- Theatrical release poster
- Directed by: André Téchiné
- Written by: Pascal Bonitzer André Téchiné
- Produced by: Philippe Carcassonne Alain Terzian
- Starring: Sandrine Bonnaire Simon de La Brosse Abdel Kechiche Jean-Claude Brialy
- Cinematography: Renato Berta
- Edited by: Martine Giordano
- Music by: Philippe Sarde
- Distributed by: UGC
- Release date: 23 December 1987;
- Running time: 100 minutes
- Country: France
- Language: French

= Les Innocents (film) =

 Les Innocents (The Innocents) is a 1987 French drama film directed by André Téchiné and starring Sandrine Bonnaire, Simon de La Brosse and Abdel Kechiche. The plot follows a girl who, whilst looking for her runaway brother, encounters a number of people who influence her life. The film was partially inspired by a William Faulkner novel. Téchiné uses several French-Arab relationships to mirror the tensions between France and its former colonies.

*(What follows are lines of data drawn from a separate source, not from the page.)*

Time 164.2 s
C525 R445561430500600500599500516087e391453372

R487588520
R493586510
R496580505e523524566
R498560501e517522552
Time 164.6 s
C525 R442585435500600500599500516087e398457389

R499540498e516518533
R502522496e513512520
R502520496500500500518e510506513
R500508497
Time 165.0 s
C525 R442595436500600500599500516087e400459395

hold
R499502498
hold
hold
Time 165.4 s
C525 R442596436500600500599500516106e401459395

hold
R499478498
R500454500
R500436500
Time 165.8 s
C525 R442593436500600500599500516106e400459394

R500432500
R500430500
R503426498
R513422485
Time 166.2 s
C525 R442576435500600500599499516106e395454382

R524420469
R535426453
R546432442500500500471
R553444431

Jean-Claude Brialy won a César award for Best Supporting Actor and the film was nominated for three other César awards: Best Film, Best Director and Best Original Music.

==Plot==
Jeanne, a young woman born and raised in Northern France, is visiting the Mediterranean for the first time. She arrives at the southern French seaport of Toulon to attend the wedding of her older sister Maïté to Nourredine, a North African. However, her main goal is to repatriate her deaf-mute younger brother, Alain, with whom she had been living following the death of their parents. At the wedding celebration, Jeanne meets Klotz, a struggling middle-aged bisexual orchestra conductor prone to drinking. Jeanne's encounters with Alain are not happy ones - she learns that her teenager brother has been supporting himself pickpocketing under the tutelage of Saïd, a Frenchman of Algerian descent who approached Jeanne on her arrival in the city. Jeanne sleeps next to her brother; but the next morning, Alain runs away stealing all of Jeanne's money, including a family heirloom that she has brought as a wedding gift for Maïté.

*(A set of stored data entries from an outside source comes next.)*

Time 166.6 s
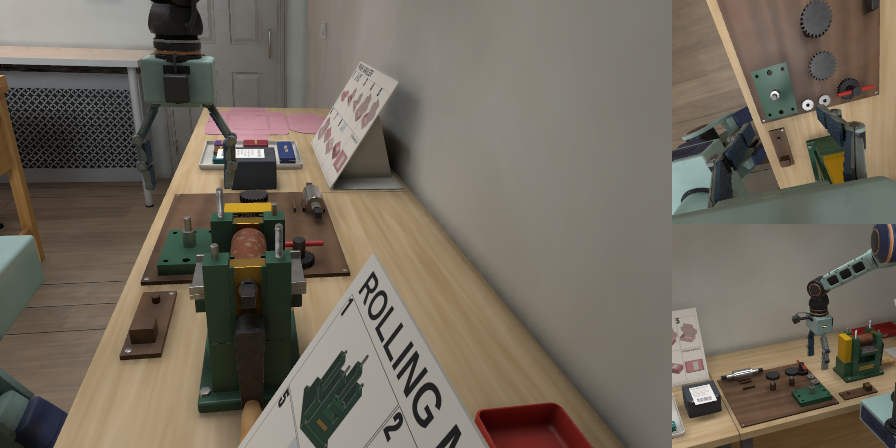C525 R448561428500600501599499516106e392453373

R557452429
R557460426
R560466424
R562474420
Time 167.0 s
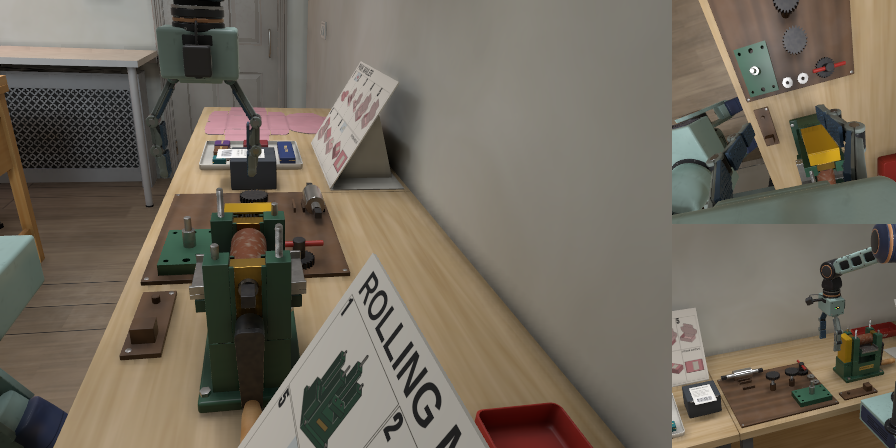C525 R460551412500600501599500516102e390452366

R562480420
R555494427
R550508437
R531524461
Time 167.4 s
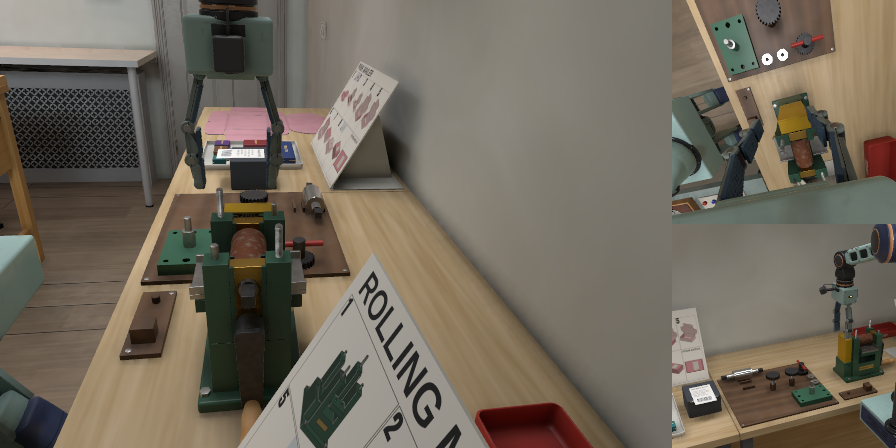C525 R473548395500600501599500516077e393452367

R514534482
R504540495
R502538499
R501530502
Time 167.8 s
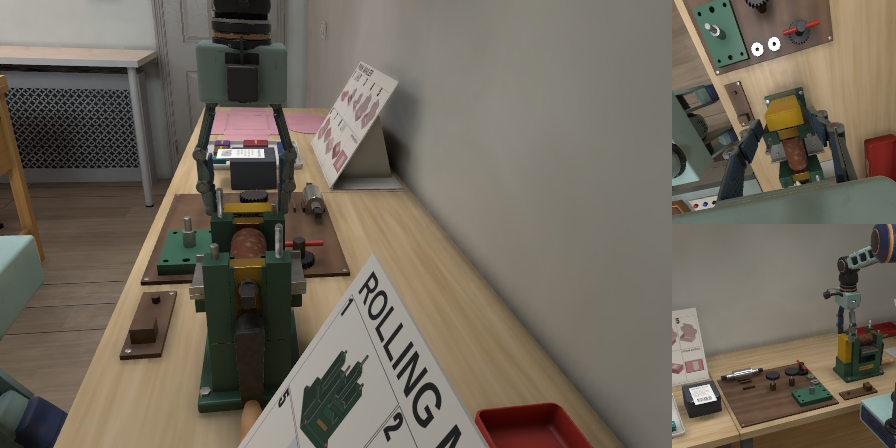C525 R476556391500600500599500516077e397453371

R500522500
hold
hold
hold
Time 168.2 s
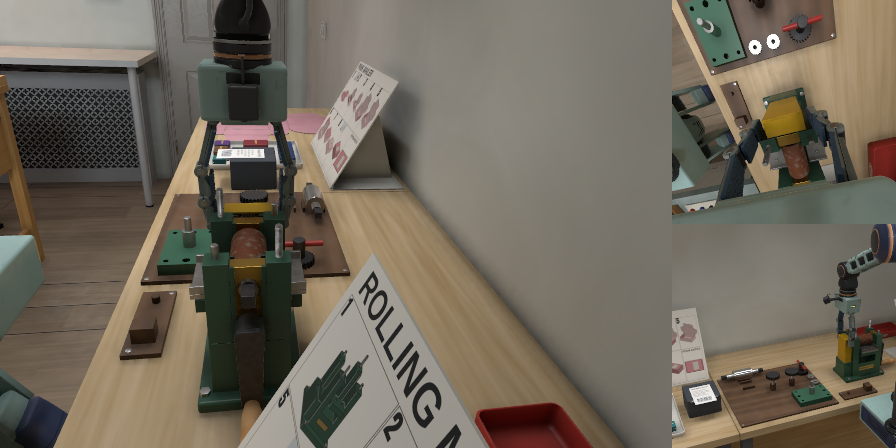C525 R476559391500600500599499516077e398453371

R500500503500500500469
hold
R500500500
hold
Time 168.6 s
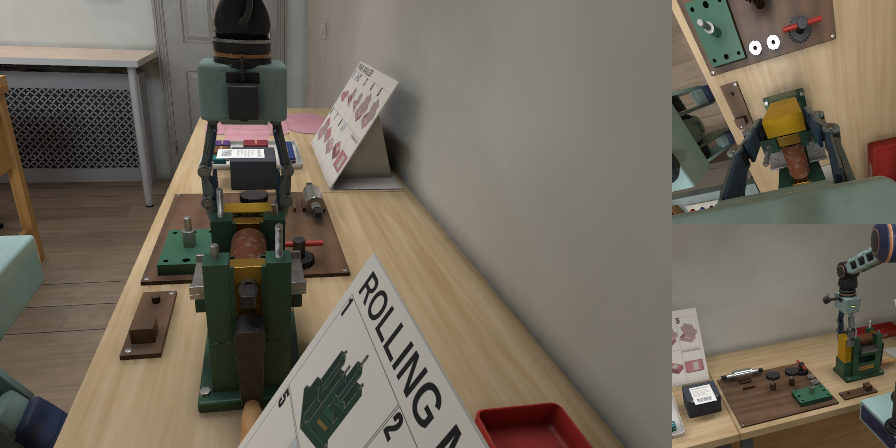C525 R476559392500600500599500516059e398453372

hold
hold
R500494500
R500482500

Desperate to find Alain, Jeanne goes to the elementary school where Maïté works, to see if she knows where Alain might be. Maïté is disappointed with her two siblings and she is in no mood to help. In her lunch hour from work, a lover is waiting for Maïté, who confesses to Jeanne that she married Nourredine only to have a child.

Jeanne's first lead in finding her brother is Klotz, who is infatuated with Saïd. Saïd treats Klotz poorly, but Klotz lusts after the handsome and cocky Saïd. When Jeanne visits Klotz's luxurious beach-side villa, she meets his son Stéphane, who is recovering from a coma, and Stéphane's overbearing mother, Myrian. Stéphane is immediately attracted to Jeanne and takes her on his motorcycle to the auditorium where his father is rehearsing with his orchestra.

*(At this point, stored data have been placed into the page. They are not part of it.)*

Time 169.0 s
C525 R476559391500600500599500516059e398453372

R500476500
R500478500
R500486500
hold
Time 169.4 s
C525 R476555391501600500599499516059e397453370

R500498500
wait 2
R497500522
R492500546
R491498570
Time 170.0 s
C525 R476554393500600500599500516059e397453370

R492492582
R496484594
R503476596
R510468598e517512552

When Jeanne finds Alain, she moves into the modest hotel he shares with Saïd, which is run by a repatriated Pied-Noir from Algeria. At the same time Jeanne starts a relationship with Stéphane, but there is a secret link between Stéphane and Saïd. Saïd takes Jeanne to see a burns victim and reveals to her that Stéphane had once been part of a far-right racist gang which had set fire to an immigrant hostel, and was later stabbed by Saïd in revenge.

During a brief stay in Algeria, Saïd telephones Stéphane to tell him of the night he has spent with Jeanne, which motivates Stéphane to denounce Saïd to the racist gang. However, Stéphane catches up with Saïd and warns him to not return to the hotel. Saïd, however, drags Stéphane with him and they are both shot dead. The film ends with Jeanne staring at the two bodies.

==Cast==
- Sandrine Bonnaire as Jeanne
- Abdel Kechiche as Saïd
- Jean-Claude Brialy as Klotz
- Simon de La Brosse as Stéphane
- Tanya Lopert as Mme Klotz
- Marthe Villalonga as The Hotel's owner
- Jacques Nolot as The Doctor
- Marie-France as The Singer
- Christine Paolini as Maïté
- Krimo Bouguetof as Noureddine

==Production==
Filming took place from July to early September 1987, in Toulon and Paris.

==Analysis==
The lines between love, sex, and politics become hopelessly blurred in this French drama. Jeanne finds herself torn between the two men a French and a North African in a romantic and sexual dilemma that mirrors France's political turmoil regarding the nation's growing Arab population.

==Accolades==
It was nominated to four César Awards: Best Film; Best Director; Best original music and Jean-Claude Brialy's performance in this film earned him a Best Supporting Actor award from the French Academy of Cinema.

==DVD release==
Les Innocents is available in Region 2 DVD. It was released in France.